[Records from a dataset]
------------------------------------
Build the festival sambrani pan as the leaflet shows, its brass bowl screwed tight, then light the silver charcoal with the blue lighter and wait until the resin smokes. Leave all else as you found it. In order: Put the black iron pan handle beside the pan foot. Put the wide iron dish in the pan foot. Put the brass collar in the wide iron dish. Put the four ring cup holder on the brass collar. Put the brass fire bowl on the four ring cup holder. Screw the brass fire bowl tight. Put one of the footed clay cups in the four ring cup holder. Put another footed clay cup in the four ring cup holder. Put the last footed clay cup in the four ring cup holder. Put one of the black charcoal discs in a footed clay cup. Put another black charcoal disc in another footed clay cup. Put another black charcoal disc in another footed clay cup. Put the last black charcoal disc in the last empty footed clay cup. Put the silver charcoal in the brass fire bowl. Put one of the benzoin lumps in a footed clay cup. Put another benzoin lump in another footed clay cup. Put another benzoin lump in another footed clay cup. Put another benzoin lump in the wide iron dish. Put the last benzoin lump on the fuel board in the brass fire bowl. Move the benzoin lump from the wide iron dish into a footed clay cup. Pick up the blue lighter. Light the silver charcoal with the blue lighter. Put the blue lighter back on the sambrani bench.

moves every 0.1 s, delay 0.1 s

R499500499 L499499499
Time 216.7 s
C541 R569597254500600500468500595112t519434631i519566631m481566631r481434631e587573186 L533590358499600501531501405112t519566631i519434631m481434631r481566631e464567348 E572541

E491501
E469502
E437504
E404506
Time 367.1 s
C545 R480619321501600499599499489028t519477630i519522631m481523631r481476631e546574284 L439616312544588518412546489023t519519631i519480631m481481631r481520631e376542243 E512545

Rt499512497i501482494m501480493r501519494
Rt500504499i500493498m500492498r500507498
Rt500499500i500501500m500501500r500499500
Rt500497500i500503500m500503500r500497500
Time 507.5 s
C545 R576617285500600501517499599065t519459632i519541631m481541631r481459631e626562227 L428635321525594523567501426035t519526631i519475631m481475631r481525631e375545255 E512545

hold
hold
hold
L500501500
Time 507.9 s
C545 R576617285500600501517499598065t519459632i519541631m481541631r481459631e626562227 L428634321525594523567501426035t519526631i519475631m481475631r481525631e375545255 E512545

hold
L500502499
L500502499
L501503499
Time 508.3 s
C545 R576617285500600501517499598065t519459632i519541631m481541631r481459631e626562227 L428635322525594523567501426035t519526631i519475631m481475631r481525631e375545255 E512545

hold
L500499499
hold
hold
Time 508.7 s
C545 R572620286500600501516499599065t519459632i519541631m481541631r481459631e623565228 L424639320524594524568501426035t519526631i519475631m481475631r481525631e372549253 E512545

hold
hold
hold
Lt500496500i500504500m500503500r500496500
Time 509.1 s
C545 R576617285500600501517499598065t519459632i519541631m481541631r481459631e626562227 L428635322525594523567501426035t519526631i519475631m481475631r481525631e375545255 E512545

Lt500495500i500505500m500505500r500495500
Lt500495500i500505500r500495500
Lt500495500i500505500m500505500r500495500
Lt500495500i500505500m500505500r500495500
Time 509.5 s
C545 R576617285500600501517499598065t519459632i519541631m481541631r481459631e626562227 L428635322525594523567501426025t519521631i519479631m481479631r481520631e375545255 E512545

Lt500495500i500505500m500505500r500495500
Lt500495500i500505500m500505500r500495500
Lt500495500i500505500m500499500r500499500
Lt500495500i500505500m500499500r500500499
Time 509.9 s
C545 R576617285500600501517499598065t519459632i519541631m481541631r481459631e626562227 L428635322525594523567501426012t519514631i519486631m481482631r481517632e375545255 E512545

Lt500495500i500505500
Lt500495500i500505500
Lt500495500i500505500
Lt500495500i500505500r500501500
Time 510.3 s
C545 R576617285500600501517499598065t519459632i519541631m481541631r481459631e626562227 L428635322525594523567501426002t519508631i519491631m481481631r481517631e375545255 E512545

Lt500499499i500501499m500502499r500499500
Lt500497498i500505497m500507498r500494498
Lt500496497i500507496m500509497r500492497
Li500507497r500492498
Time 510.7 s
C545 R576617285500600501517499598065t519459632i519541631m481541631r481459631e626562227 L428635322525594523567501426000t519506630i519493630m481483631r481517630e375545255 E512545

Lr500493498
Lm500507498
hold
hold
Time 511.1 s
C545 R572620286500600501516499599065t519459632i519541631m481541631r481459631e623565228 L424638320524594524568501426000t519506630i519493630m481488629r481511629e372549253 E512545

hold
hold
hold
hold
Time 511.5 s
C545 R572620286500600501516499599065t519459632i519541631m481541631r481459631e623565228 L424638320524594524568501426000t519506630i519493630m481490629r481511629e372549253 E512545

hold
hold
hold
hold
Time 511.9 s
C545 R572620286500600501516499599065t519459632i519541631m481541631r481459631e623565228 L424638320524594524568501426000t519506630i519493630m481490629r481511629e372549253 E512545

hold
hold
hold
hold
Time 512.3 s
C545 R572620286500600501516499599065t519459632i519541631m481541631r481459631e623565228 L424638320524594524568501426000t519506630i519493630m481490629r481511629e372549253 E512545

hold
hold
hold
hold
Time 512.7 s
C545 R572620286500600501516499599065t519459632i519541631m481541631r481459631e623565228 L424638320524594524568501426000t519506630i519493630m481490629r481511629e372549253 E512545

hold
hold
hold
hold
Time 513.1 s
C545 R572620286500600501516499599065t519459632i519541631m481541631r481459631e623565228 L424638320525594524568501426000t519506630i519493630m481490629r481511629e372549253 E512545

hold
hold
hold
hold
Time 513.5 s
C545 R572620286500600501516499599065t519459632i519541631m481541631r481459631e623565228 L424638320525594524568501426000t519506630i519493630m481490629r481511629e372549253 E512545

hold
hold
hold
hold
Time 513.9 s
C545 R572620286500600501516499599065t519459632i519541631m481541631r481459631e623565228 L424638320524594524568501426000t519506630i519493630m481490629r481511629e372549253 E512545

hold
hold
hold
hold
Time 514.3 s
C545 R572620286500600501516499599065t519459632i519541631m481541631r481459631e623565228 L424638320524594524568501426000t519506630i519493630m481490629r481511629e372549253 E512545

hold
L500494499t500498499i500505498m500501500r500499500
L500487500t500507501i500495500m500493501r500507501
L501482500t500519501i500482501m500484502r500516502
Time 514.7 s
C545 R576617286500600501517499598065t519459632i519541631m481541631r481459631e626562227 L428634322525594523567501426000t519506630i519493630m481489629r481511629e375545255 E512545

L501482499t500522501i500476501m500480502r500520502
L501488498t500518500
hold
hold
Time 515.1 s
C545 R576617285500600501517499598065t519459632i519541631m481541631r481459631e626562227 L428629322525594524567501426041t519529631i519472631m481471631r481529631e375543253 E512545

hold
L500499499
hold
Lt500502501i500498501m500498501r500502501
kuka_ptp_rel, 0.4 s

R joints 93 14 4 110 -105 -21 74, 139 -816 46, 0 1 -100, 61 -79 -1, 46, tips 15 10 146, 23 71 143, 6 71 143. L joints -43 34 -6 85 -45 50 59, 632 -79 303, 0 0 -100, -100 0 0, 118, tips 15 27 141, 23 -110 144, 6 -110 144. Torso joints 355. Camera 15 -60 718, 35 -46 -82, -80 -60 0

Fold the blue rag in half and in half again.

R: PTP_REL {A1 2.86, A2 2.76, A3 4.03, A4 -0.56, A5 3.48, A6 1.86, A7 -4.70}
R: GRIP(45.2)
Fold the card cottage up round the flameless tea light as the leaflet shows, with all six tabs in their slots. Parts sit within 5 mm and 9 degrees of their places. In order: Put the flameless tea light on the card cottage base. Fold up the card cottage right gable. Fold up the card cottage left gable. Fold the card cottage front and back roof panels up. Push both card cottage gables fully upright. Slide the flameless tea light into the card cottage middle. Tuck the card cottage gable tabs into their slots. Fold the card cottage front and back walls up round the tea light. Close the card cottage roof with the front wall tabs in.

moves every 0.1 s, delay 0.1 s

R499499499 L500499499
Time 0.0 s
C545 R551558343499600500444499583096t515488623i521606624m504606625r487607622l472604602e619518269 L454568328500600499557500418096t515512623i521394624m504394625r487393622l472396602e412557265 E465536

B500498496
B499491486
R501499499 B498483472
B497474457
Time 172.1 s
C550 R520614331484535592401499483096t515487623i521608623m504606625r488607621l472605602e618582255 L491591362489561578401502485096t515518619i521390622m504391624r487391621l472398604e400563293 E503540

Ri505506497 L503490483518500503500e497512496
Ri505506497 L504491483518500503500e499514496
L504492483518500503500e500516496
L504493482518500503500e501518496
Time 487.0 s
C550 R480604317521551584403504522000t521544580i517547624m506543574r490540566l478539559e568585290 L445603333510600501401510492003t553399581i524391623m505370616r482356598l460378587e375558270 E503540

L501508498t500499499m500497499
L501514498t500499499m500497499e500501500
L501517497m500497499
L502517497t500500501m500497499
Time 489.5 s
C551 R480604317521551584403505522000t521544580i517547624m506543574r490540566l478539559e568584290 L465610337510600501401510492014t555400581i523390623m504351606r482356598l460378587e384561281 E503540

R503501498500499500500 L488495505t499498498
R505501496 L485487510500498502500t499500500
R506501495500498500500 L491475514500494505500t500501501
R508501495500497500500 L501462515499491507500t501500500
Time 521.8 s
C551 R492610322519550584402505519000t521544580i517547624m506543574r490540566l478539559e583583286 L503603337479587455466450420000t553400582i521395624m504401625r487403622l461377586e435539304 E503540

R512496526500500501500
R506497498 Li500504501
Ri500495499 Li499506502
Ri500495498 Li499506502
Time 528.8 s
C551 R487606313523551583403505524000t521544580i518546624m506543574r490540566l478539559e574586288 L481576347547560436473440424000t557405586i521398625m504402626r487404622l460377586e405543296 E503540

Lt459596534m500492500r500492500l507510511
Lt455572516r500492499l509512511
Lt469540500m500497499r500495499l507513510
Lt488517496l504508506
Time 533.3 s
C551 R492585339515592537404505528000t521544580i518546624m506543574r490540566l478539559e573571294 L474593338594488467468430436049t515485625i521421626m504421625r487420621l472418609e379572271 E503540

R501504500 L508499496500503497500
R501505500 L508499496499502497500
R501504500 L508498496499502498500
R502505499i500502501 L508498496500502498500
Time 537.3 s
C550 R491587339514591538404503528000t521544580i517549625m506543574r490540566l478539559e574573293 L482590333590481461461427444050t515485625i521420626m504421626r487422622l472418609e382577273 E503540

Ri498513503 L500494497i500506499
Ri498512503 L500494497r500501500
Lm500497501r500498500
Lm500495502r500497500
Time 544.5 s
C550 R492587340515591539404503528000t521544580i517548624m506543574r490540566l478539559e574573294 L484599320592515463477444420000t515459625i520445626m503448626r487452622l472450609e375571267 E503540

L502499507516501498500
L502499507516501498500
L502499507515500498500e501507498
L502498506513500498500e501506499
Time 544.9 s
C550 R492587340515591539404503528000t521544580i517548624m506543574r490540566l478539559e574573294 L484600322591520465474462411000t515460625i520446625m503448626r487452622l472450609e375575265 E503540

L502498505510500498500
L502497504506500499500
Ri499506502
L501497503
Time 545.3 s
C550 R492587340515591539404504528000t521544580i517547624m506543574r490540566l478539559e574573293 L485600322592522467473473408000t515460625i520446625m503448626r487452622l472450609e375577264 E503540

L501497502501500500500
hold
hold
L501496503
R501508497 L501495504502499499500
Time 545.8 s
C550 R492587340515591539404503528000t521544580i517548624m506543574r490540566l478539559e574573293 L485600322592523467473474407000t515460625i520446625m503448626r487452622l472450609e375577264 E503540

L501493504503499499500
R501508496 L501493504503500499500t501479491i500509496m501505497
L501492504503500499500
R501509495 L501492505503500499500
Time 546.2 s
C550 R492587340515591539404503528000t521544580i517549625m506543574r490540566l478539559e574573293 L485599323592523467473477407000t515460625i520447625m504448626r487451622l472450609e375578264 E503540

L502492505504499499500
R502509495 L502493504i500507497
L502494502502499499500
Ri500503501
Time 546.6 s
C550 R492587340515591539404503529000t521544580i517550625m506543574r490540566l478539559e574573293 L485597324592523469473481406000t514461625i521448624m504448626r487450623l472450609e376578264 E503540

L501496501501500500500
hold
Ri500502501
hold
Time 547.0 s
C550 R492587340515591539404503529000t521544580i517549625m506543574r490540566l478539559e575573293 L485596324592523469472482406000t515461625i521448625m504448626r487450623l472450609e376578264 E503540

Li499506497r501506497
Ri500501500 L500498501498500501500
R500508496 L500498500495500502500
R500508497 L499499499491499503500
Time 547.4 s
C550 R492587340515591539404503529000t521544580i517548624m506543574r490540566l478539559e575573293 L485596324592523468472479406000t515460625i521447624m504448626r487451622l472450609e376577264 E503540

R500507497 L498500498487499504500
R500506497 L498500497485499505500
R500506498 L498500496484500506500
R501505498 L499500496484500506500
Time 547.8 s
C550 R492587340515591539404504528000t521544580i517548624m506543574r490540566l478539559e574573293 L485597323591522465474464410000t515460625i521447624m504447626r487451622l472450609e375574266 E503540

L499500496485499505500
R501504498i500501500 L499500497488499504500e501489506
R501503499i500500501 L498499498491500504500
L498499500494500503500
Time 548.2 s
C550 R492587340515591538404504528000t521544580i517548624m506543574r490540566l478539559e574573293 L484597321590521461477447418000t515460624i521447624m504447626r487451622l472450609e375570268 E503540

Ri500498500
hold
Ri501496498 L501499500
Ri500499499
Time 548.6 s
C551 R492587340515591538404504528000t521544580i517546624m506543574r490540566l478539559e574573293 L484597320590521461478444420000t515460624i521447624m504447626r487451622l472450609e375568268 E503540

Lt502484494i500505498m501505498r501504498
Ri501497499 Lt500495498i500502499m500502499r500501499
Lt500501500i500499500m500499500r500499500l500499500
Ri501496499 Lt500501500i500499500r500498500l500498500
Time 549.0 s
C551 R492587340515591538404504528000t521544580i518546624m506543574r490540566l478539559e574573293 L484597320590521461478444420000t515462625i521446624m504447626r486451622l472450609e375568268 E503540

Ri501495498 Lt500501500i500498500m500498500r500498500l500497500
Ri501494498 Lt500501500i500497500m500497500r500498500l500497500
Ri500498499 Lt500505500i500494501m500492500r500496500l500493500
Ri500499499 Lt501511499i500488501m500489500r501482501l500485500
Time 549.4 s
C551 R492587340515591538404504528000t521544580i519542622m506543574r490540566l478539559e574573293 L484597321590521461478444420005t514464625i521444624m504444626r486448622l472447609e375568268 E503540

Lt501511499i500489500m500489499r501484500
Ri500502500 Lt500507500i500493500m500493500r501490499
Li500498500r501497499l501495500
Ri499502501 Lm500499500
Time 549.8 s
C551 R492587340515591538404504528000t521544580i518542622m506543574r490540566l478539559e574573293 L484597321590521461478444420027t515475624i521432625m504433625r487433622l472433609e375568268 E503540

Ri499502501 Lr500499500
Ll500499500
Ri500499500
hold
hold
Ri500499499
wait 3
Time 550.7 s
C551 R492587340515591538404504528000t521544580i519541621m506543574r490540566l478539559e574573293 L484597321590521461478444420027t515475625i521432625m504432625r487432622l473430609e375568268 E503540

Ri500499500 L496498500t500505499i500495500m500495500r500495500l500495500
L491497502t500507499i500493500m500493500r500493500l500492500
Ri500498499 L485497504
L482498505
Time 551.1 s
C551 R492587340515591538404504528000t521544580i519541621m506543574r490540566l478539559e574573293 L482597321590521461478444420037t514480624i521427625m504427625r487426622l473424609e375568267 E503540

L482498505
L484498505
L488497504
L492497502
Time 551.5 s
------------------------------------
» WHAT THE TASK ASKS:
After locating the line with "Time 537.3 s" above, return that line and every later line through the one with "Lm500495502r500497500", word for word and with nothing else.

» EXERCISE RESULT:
Time 537.3 s
C550 R491587339514591538404503528000t521544580i517549625m506543574r490540566l478539559e574573293 L482590333590481461461427444050t515485625i521420626m504421626r487422622l472418609e382577273 E503540

Ri498513503 L500494497i500506499
Ri498512503 L500494497r500501500
Lm500497501r500498500
Lm500495502r500497500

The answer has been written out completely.